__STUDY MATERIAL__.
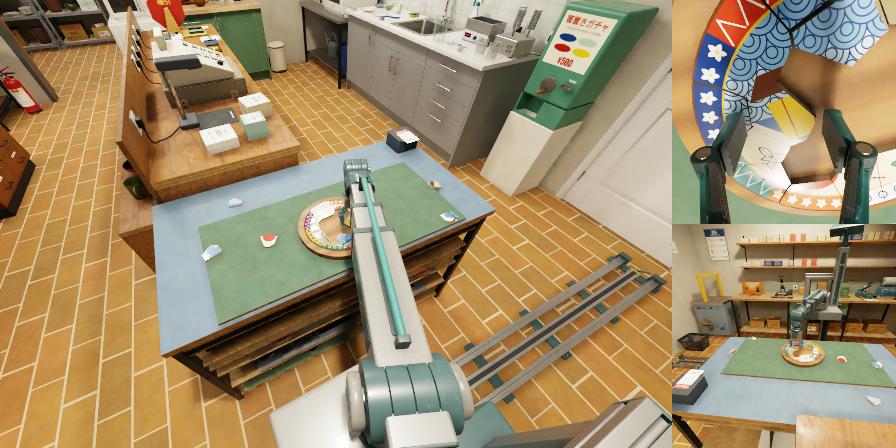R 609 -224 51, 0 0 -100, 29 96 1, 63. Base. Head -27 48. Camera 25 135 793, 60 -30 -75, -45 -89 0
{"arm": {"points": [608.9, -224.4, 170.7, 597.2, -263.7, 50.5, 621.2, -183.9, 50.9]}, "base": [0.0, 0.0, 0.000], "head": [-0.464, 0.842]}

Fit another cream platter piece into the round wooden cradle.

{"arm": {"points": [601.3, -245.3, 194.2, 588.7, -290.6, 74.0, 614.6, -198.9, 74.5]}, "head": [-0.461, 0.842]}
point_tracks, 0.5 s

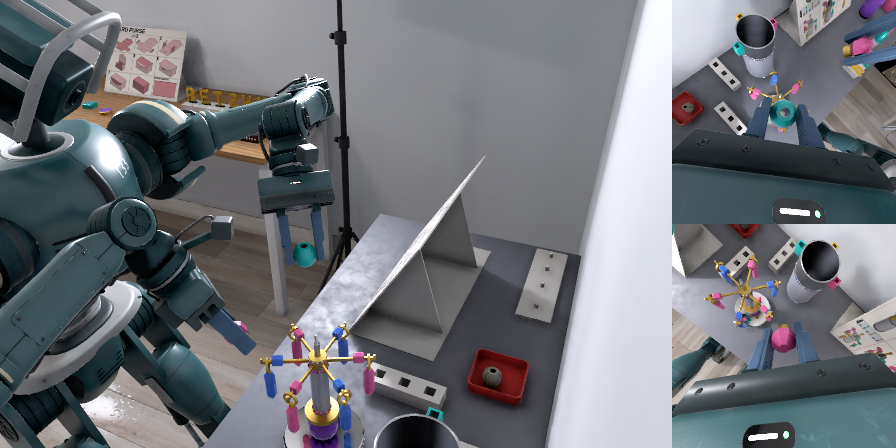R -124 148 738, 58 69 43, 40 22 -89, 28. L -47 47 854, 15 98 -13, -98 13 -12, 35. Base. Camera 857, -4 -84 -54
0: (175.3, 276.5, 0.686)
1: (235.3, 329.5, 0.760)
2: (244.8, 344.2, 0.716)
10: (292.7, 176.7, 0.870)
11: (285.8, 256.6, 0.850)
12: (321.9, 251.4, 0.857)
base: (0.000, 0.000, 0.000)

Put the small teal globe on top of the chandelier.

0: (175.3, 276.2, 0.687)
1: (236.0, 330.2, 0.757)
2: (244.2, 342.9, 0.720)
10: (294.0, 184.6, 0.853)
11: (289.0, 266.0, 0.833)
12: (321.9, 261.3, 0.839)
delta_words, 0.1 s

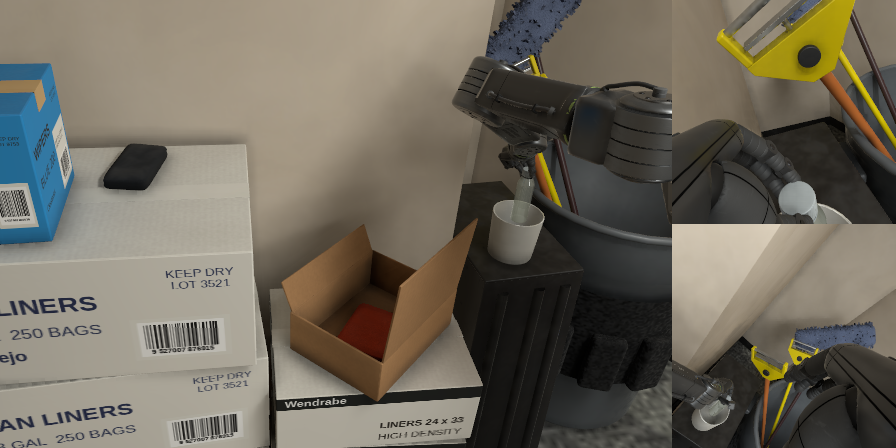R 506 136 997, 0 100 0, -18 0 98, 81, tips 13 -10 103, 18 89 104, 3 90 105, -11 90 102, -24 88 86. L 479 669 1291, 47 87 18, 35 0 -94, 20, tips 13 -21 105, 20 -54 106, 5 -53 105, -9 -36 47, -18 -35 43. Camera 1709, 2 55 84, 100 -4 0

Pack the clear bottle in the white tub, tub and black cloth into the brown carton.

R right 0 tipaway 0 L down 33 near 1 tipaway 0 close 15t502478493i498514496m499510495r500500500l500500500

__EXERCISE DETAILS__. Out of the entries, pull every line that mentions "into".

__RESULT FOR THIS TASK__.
Fit another cream platter piece into the round wooden cradle.
Pack the clear bottle in the white tub, tub and black cloth into the brown carton.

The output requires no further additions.